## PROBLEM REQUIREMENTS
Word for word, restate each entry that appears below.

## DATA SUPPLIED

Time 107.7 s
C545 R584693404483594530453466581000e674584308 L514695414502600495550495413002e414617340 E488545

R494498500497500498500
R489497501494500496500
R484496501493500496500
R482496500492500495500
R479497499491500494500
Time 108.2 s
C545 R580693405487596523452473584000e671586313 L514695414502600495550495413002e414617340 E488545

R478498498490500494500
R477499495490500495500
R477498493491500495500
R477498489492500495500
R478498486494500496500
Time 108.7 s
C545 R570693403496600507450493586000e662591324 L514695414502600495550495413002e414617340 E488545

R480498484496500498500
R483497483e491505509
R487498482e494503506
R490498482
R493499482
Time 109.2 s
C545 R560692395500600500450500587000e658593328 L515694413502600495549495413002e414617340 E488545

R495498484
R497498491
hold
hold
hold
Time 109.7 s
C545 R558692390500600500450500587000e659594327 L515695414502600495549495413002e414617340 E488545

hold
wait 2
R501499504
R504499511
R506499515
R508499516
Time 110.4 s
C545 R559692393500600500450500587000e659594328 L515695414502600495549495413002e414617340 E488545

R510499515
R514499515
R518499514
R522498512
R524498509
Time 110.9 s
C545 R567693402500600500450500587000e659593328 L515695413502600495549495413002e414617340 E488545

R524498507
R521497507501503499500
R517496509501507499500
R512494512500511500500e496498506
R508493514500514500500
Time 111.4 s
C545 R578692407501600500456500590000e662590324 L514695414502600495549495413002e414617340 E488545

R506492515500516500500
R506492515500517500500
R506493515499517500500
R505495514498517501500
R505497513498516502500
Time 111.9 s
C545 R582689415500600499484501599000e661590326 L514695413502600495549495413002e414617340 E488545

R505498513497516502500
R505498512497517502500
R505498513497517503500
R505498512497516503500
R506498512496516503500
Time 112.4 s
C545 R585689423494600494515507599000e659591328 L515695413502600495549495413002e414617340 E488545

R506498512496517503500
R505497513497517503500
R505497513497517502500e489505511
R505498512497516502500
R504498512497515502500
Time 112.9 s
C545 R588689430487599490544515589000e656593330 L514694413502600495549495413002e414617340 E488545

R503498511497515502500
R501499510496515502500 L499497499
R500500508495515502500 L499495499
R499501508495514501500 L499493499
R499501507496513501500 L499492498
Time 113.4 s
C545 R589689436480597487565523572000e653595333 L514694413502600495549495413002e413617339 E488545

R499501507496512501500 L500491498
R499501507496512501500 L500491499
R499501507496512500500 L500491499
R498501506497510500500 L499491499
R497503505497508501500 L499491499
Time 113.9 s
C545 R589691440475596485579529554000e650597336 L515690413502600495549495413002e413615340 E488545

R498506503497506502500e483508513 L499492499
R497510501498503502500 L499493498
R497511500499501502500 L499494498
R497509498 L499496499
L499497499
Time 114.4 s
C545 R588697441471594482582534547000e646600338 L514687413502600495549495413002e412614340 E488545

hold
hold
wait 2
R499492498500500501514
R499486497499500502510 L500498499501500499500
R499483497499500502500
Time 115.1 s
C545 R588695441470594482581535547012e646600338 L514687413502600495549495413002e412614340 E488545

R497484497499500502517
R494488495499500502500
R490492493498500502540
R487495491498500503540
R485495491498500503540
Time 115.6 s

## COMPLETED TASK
Time 107.7 s
C545 R584693404483594530453466581000e674584308 L514695414502600495550495413002e414617340 E488545

R494498500497500498500
R489497501494500496500
R484496501493500496500
R482496500492500495500
R479497499491500494500
Time 108.2 s
C545 R580693405487596523452473584000e671586313 L514695414502600495550495413002e414617340 E488545

R478498498490500494500
R477499495490500495500
R477498493491500495500
R477498489492500495500
R478498486494500496500
Time 108.7 s
C545 R570693403496600507450493586000e662591324 L514695414502600495550495413002e414617340 E488545

R480498484496500498500
R483497483e491505509
R487498482e494503506
R490498482
R493499482
Time 109.2 s
C545 R560692395500600500450500587000e658593328 L515694413502600495549495413002e414617340 E488545

R495498484
R497498491
hold
hold
hold
Time 109.7 s
C545 R558692390500600500450500587000e659594327 L515695414502600495549495413002e414617340 E488545

hold
wait 2
R501499504
R504499511
R506499515
R508499516
Time 110.4 s
C545 R559692393500600500450500587000e659594328 L515695414502600495549495413002e414617340 E488545

R510499515
R514499515
R518499514
R522498512
R524498509
Time 110.9 s
C545 R567693402500600500450500587000e659593328 L515695413502600495549495413002e414617340 E488545

R524498507
R521497507501503499500
R517496509501507499500
R512494512500511500500e496498506
R508493514500514500500
Time 111.4 s
C545 R578692407501600500456500590000e662590324 L514695414502600495549495413002e414617340 E488545

R506492515500516500500
R506492515500517500500
R506493515499517500500
R505495514498517501500
R505497513498516502500
Time 111.9 s
C545 R582689415500600499484501599000e661590326 L514695413502600495549495413002e414617340 E488545

R505498513497516502500
R505498512497517502500
R505498513497517503500
R505498512497516503500
R506498512496516503500
Time 112.4 s
C545 R585689423494600494515507599000e659591328 L515695413502600495549495413002e414617340 E488545

R506498512496517503500
R505497513497517503500
R505497513497517502500e489505511
R505498512497516502500
R504498512497515502500
Time 112.9 s
C545 R588689430487599490544515589000e656593330 L514694413502600495549495413002e414617340 E488545

R503498511497515502500
R501499510496515502500 L499497499
R500500508495515502500 L499495499
R499501508495514501500 L499493499
R499501507496513501500 L499492498
Time 113.4 s
C545 R589689436480597487565523572000e653595333 L514694413502600495549495413002e413617339 E488545

R499501507496512501500 L500491498
R499501507496512501500 L500491499
R499501507496512500500 L500491499
R498501506497510500500 L499491499
R497503505497508501500 L499491499
Time 113.9 s
C545 R589691440475596485579529554000e650597336 L515690413502600495549495413002e413615340 E488545

R498506503497506502500e483508513 L499492499
R497510501498503502500 L499493498
R497511500499501502500 L499494498
R497509498 L499496499
L499497499
Time 114.4 s
C545 R588697441471594482582534547000e646600338 L514687413502600495549495413002e412614340 E488545

hold
hold
wait 2
R499492498500500501514
R499486497499500502510 L500498499501500499500
R499483497499500502500
Time 115.1 s
C545 R588695441470594482581535547012e646600338 L514687413502600495549495413002e412614340 E488545

R497484497499500502517
R494488495499500502500
R490492493498500502540
R487495491498500503540
R485495491498500503540
Time 115.6 s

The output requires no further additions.